The frenetic price swings continue in the oil market today, as prices push higher ahead of the EIA’s weekly inventory report, further buoyed by dollar weakness. Hark, here are five things to consider in oil markets today:
1) Not only are we seeing the rig count showing signs of life, but we are also seeing action on the oil and gas equity issuance front, and also in terms of M&A. In recent days, Marathon Oil Corp. has announced it is buying PayRock Energy Holdings LLC for $888 million. The acquisition of PayRock strengthens Marathon’s hand in an area of Oklahoma called the STACK (Sooner Trend, Anadarko Basin, Canadian and Kingfisher counties), gaining rights to drill 61,000 acres, where it is said that oil production is still profitable at $45/bbl.
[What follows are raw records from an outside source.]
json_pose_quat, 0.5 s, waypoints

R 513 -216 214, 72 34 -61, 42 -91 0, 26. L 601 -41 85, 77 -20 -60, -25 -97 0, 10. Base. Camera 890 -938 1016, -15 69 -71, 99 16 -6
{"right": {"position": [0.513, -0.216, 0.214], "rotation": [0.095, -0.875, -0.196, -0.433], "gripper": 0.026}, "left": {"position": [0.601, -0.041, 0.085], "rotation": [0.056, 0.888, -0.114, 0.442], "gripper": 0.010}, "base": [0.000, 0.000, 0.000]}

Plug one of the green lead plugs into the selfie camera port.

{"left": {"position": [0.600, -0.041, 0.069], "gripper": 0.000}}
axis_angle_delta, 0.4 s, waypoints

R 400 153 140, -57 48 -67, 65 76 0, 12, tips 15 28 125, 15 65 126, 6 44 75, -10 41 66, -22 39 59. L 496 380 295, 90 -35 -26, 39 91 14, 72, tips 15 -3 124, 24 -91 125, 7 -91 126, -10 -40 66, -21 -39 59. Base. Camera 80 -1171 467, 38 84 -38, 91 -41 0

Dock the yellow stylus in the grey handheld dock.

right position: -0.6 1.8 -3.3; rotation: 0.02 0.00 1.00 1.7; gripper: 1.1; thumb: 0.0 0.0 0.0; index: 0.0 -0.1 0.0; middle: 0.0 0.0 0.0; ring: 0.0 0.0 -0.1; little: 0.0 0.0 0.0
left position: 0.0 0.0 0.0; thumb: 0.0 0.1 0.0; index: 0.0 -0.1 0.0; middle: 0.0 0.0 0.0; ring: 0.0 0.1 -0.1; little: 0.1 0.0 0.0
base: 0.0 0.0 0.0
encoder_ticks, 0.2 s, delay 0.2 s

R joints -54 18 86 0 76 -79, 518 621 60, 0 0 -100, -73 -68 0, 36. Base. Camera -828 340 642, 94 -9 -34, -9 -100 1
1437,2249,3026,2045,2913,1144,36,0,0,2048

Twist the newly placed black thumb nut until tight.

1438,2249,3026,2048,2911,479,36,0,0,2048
In addition, QEP Resources Inc announced yesterday that it is spending $600 million to buy 9,400 acres in the Permian Basin. Combine this purchase with Newfield Exploration’s acquisition of 42,000 acres in the STACK from Chesapeake Energy last month for $470 million, and it would appear that an oil price back in the vicinity of fifty dollardom is stirring up activity in the oil patch once more.
2) Signs of product demand weakness are appearing both in the near-term and on the horizon this week; first we have had Wood Mackenzie projecting that electric cars could cut gasoline demand by as much as 20% over the next two decades. (Given the pace of technological development, a drop of such a magnitude doesn’t seem beyond the realms).
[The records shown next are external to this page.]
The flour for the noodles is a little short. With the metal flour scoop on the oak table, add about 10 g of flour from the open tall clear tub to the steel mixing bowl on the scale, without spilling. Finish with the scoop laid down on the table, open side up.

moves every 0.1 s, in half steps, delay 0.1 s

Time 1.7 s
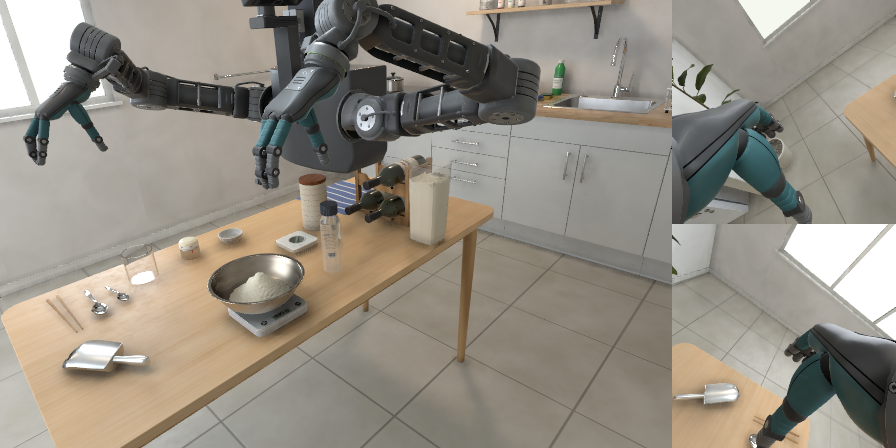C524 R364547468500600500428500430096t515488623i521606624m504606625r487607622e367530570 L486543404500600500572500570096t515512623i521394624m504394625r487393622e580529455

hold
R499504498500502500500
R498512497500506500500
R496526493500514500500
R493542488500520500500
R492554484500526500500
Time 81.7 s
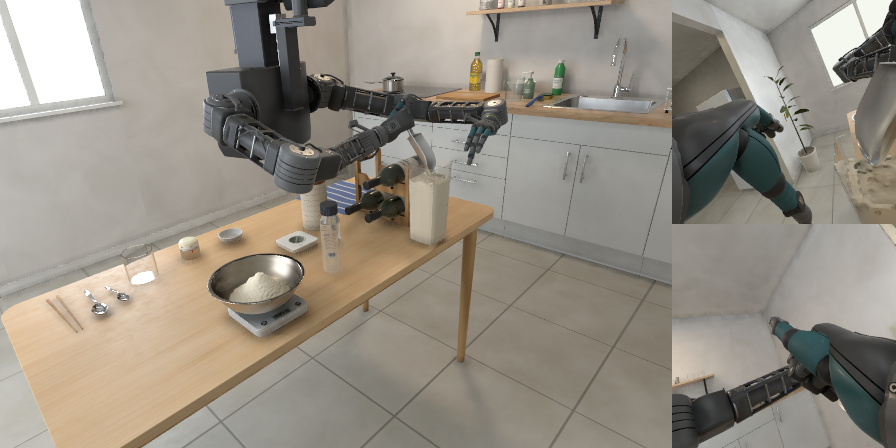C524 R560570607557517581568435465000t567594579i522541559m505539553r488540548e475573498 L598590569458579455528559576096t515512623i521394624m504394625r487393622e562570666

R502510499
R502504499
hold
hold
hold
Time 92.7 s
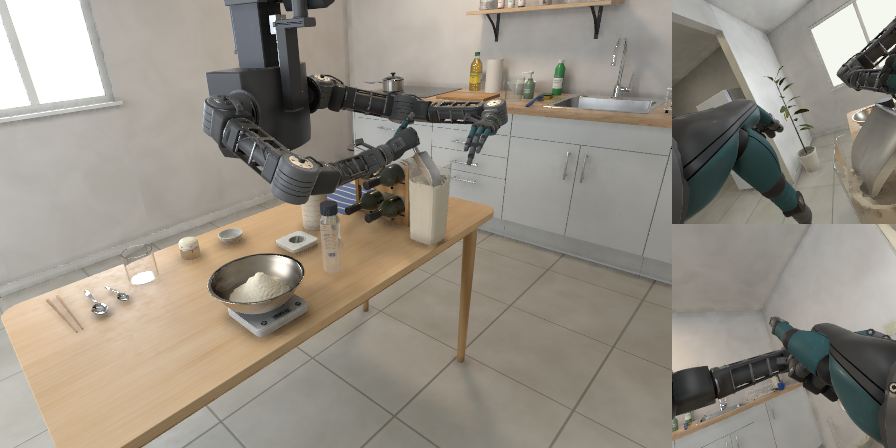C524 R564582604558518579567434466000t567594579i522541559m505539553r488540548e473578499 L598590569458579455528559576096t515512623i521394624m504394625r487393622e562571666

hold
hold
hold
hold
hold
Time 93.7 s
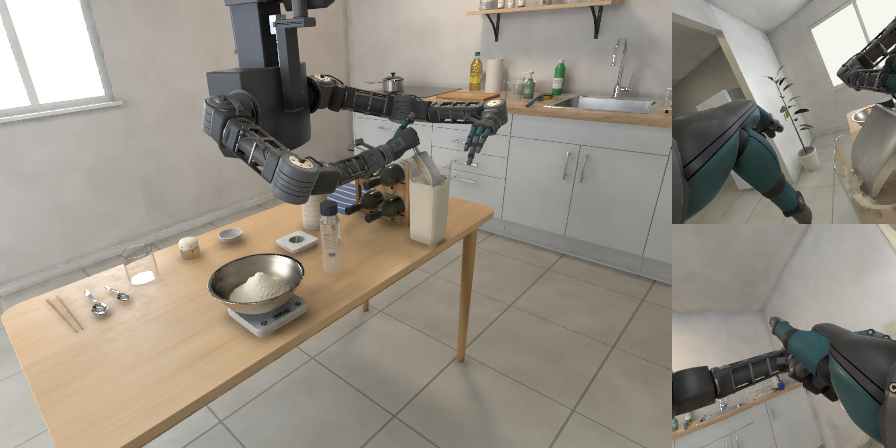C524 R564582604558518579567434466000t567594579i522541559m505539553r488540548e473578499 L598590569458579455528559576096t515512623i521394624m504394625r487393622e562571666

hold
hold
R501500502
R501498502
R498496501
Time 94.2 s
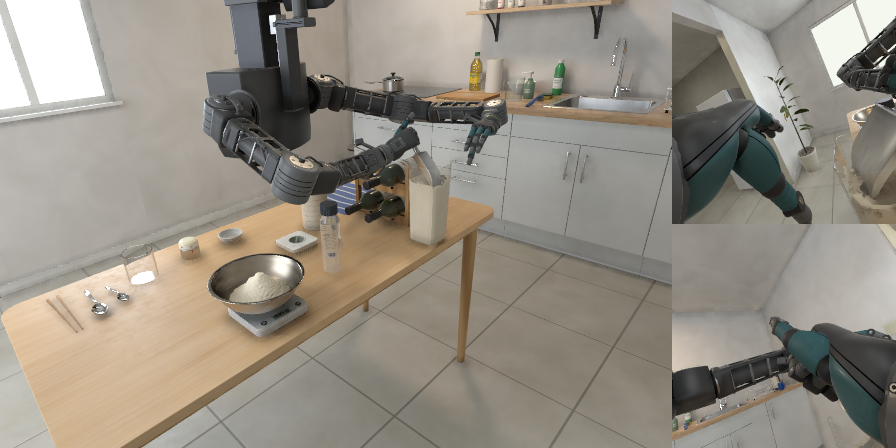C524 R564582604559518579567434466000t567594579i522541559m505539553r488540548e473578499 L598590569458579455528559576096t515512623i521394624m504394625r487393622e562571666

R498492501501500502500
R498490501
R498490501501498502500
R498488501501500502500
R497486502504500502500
Meanwhile, in the present, ongoing signs of slowing from the U.S. industrial sector is manifesting itself in trucking stocks. The trucking industry has been dealing with overcapacity and weaker demand for the last year and a half; continued deterioration in industrial production is only exacerbating this. Industrial production has now declined on a year-over-year basis for nine consecutive months, and lower forward guidance by trucking companies means their share prices are getting clobbered. While gasoline demand is set to be dented over the longer term, diesel demand is likely to be under pressure in the present.
3) Over the last year and half we have seen increasing flows of both Arab Gulf and West African crude to the U.S., rising to over 2.3 million barrels per day last month – the strongest level of imports since April 2014.
While flows from Saudi Arabia and Nigeria lead the charge from the respective loading regions, we have seen pockets of strength elsewhere in recent months. Increasing volumes of heavy sweet Chadian Doba have been arriving on both the East and Gulf Coasts (hark, 130,000 bpd last month), while medium sour Omanian crude has been making its way to the U.S. West Coast for three consecutive months after a near-three year hiatus.
4) As Brexit decision day is nearly upon us (stay strong, my friends – it’s nearly over), the chart below highlights how both the bookies and the S&P500 point to a ‘remain’ vote. Odds were as low as 63 percent last week, but have now risen since to a 79 percent likelihood for staying. Seems a good bet.
5) Finally, the chart below illustrates the crazy pace of Chinese oil stockpiling. US inventories at a nine-decade high pale in comparison to China’s 350+ million barrel accumulation of crude stocks since mid-2014.